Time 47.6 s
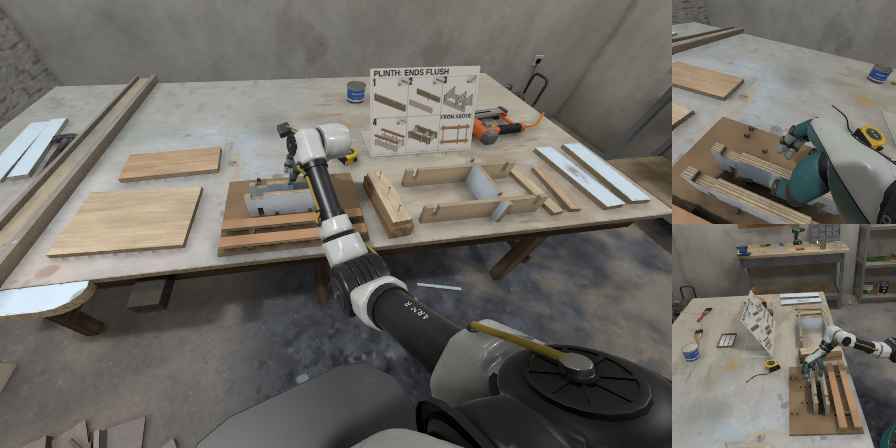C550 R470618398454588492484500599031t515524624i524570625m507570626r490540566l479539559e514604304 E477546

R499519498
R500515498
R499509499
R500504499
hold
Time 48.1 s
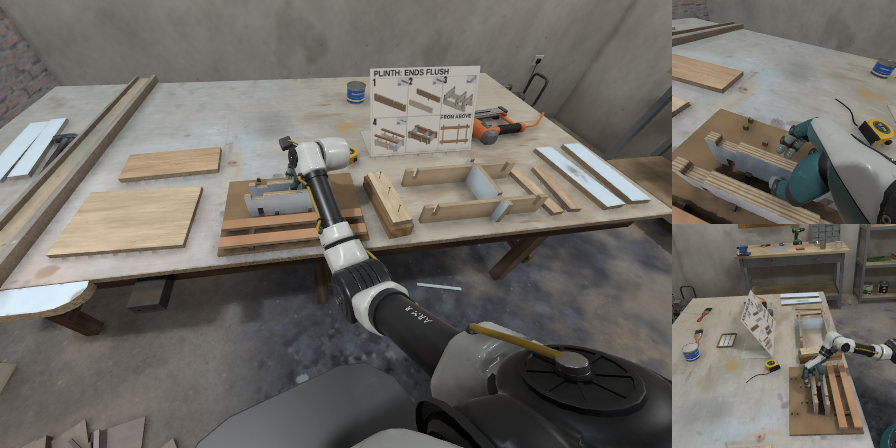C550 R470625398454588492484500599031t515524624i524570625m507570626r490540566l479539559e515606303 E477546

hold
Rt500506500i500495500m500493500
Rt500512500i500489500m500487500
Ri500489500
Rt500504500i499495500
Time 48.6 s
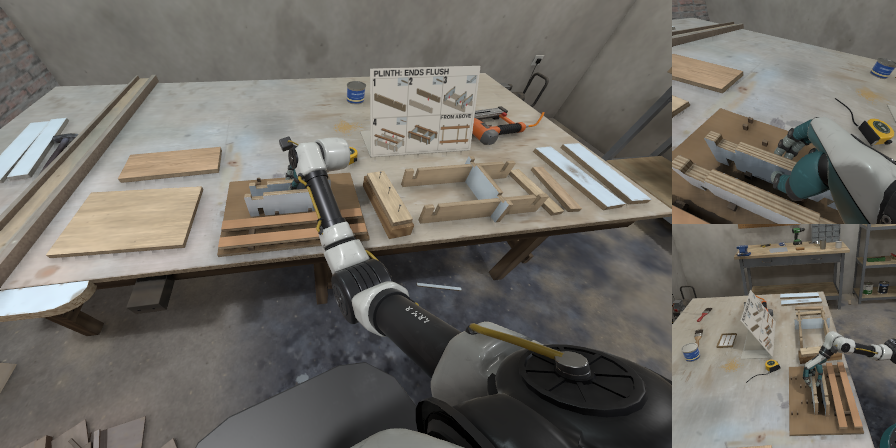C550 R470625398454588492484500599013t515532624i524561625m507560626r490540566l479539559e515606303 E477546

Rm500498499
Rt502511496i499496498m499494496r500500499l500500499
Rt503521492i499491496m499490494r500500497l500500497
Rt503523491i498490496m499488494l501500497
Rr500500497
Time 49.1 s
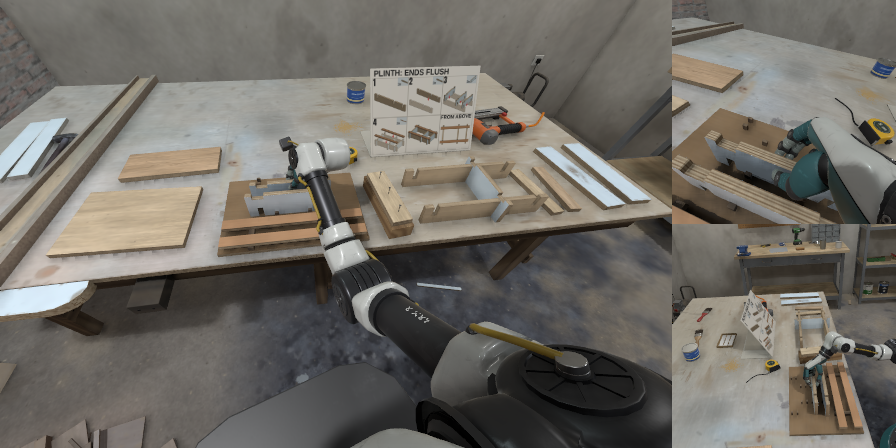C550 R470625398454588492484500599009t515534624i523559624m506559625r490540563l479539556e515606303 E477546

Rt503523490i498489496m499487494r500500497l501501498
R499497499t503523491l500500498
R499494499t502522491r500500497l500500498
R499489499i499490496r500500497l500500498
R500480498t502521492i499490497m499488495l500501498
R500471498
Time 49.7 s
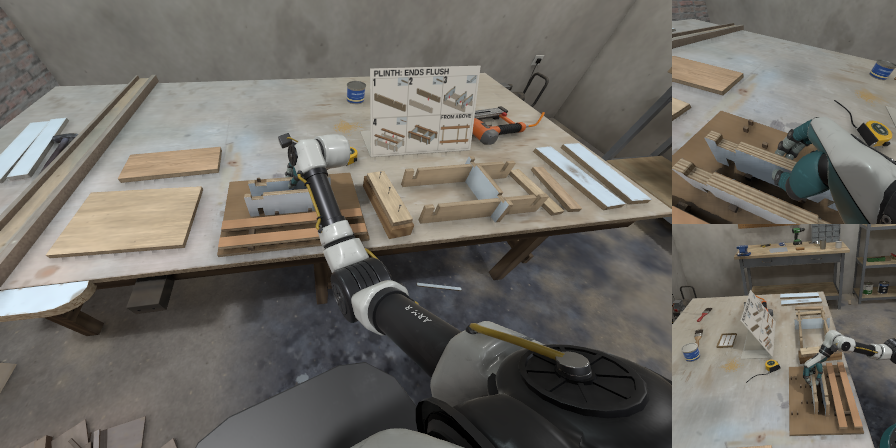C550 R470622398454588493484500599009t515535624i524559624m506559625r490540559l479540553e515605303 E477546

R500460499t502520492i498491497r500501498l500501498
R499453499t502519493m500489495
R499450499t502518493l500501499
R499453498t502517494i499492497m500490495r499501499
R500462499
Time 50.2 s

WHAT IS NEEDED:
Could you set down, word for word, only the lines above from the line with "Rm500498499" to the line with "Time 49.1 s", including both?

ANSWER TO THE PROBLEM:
Rm500498499
Rt502511496i499496498m499494496r500500499l500500499
Rt503521492i499491496m499490494r500500497l500500497
Rt503523491i498490496m499488494l501500497
Rr500500497
Time 49.1 s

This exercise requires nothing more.